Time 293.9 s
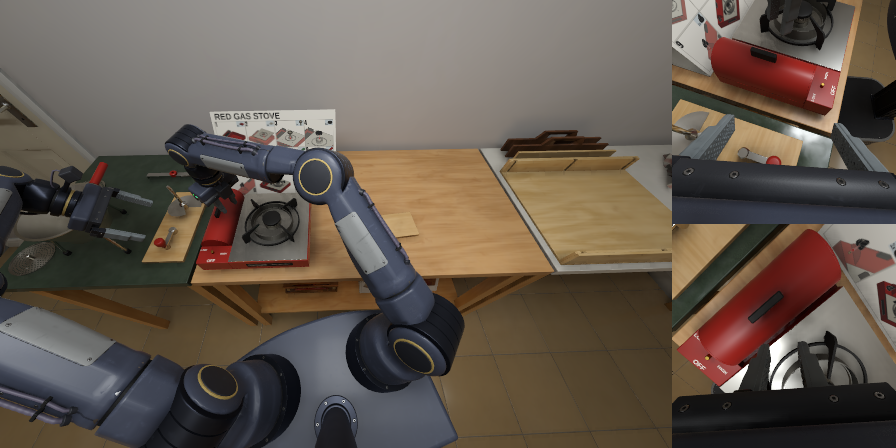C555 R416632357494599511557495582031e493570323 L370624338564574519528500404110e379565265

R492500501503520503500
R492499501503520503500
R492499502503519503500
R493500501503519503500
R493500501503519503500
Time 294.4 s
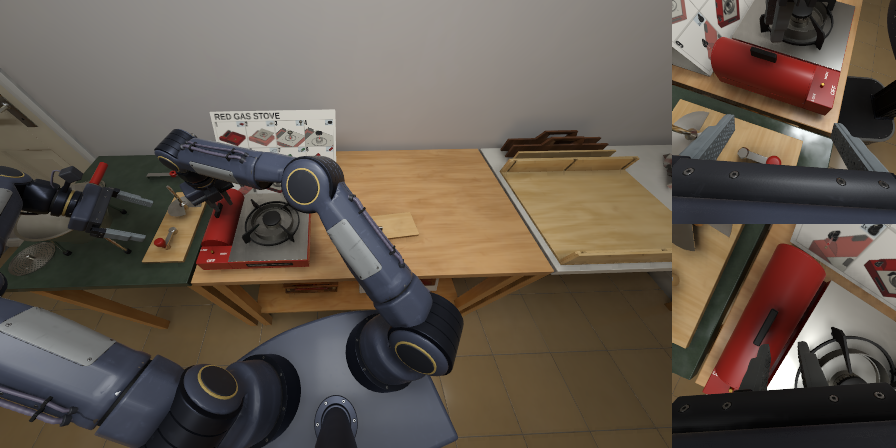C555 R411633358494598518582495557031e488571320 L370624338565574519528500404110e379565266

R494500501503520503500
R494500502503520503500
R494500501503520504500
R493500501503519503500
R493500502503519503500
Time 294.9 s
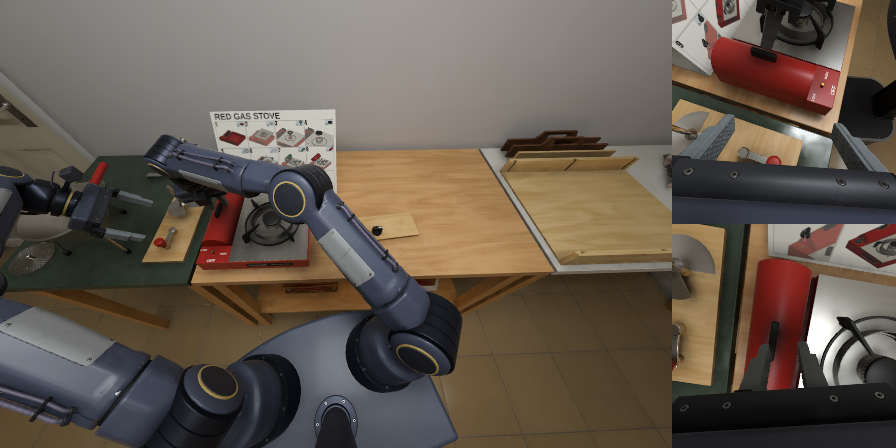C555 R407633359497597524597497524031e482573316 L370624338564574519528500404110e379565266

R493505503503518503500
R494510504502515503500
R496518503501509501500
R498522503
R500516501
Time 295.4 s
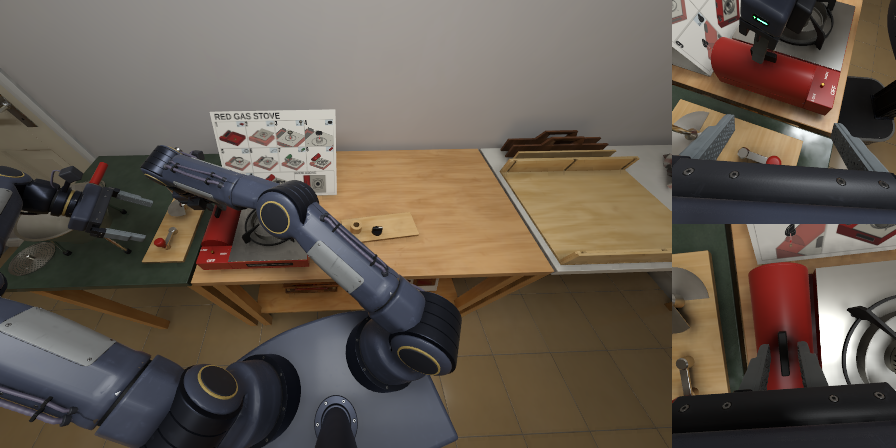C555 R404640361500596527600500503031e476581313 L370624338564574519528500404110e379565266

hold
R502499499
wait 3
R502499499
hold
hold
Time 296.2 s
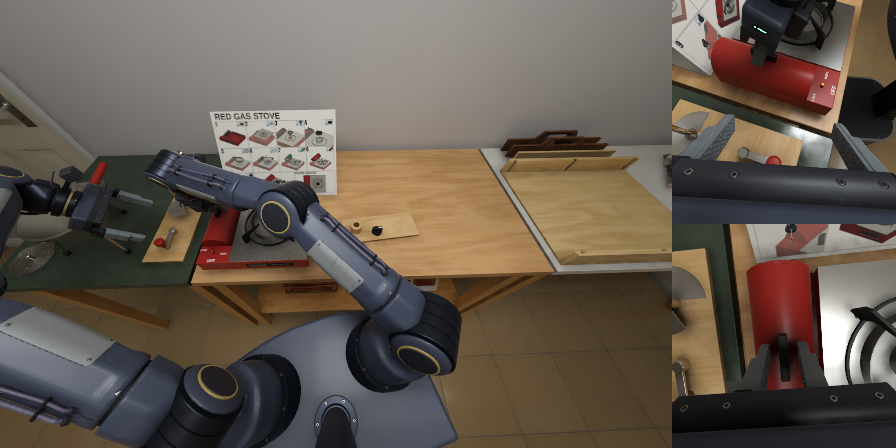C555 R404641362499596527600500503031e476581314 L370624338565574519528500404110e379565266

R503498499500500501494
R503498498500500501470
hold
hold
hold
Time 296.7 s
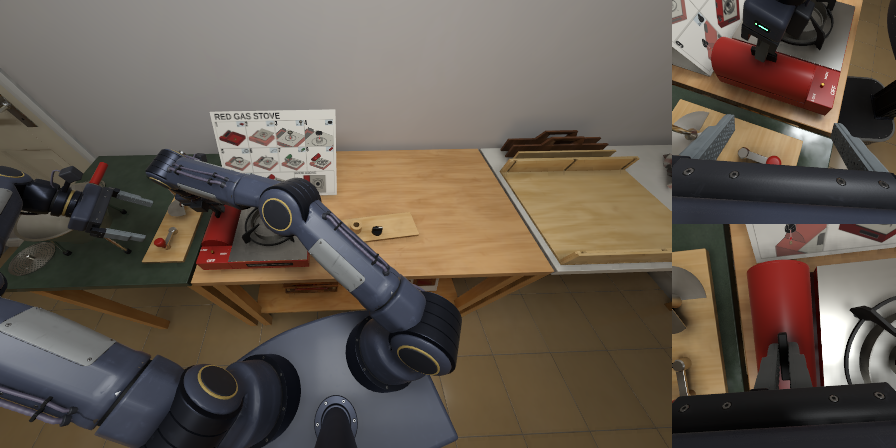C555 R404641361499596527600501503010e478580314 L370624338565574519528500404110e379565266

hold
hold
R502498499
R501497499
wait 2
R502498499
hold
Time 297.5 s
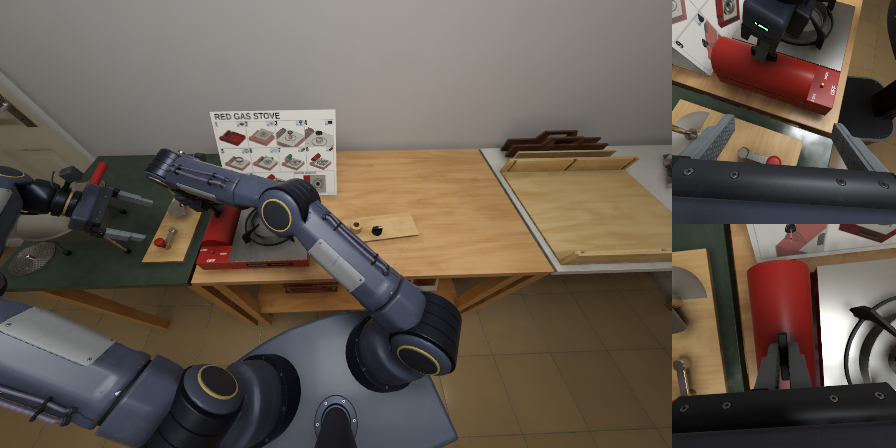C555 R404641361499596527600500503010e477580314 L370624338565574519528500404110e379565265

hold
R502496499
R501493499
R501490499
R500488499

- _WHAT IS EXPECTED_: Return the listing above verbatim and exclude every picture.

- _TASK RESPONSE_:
Time 293.9 s
C555 R416632357494599511557495582031e493570323 L370624338564574519528500404110e379565265

R492500501503520503500
R492499501503520503500
R492499502503519503500
R493500501503519503500
R493500501503519503500
Time 294.4 s
C555 R411633358494598518582495557031e488571320 L370624338565574519528500404110e379565266

R494500501503520503500
R494500502503520503500
R494500501503520504500
R493500501503519503500
R493500502503519503500
Time 294.9 s
C555 R407633359497597524597497524031e482573316 L370624338564574519528500404110e379565266

R493505503503518503500
R494510504502515503500
R496518503501509501500
R498522503
R500516501
Time 295.4 s
C555 R404640361500596527600500503031e476581313 L370624338564574519528500404110e379565266

hold
R502499499
wait 3
R502499499
hold
hold
Time 296.2 s
C555 R404641362499596527600500503031e476581314 L370624338565574519528500404110e379565266

R503498499500500501494
R503498498500500501470
hold
hold
hold
Time 296.7 s
C555 R404641361499596527600501503010e478580314 L370624338565574519528500404110e379565266

hold
hold
R502498499
R501497499
wait 2
R502498499
hold
Time 297.5 s
C555 R404641361499596527600500503010e477580314 L370624338565574519528500404110e379565265

hold
R502496499
R501493499
R501490499
R500488499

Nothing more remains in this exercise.